Gus Dur dikenal luas sebagai tokoh penting dalam mengawal perjalanan demokrasi di Indonesia. Namanya sudah melambung sejak tahun 1970-an. Tulisan-tulisannya sudah menjadi perbincangan para intelektual Indonesia dan dunia, tapi sosoknya ternyata sangat sederhana. Kisah-kisah kesederhanaan Gus Dur disaksikan banyak tokoh, salah satunya Prof Dr KH Nasihin Hasan yang hadir dalam testimoni di Pesantren Tebuireng Jombang, 21 Desember 2019.
“Gus Dur itu penah menjadi penasehat informal LP3S (Lembaga Penelitian Pendidikan Penerangan dan Ekonomi Sosial) Jakarta. Gus Dur itu sering datang, bahkan sampai 3-4 hari itu naik bus ke kantor LP3S. Sehingga saya ditegur oleh teman-teman “masak Gus Dur dibiarkan seperti itu?”,” kisah Kiai Nasihin dalam haul Gus Dur ke-10 di Jombang.
Dalam kisah Kiai Nasihin, kadang Gus Dur bersama almarhum Johan Efendi gandulan bus (bediri dan pegangan pada pegangan gantung bus). Sementara Kiai Nasihin saat itu sebagai anggota LP3S sudah pulang pergi dijemput pakai mobil.
“Saya mengelus dada. Masyaallah.
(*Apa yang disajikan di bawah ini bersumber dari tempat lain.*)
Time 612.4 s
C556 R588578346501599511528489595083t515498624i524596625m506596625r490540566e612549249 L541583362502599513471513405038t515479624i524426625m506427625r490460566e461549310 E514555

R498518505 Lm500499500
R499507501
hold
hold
Tapi dengan segala ketenangan dan kemuliaannya, itu dijalani Gus Dur,” lanjutnya.
Pada suatu hari, Kiai Nasihin ditanya oleh Gus Dur.
“Hu, sudah makan Hu?”
Gus Dur biasa memanggil Kiai Nasihin dengan nama Hu. Nama keakraban sesama teman perjuangan.
“Belum,” jawab Kiai Nasihin.
“Ayok makan di depan sana, di warung dekat sawah. Tapi Hu, sampeyan yang bayar ya!”
“Siap.”
Akhirnya Gus Dur dan Kiai Nasihin menuju warung itu.
“Saya minta maaf, tadi uang saya kecopetan Hu,” kata Gus Dur.
“Gus Dur memang tidak punya dompet, sebab setahu saya selama ini kalau Gus Dur naruh uang ya biasanya di saku saja. Masyaallah, begitu sederhananya,” kata Kiai Nasihin.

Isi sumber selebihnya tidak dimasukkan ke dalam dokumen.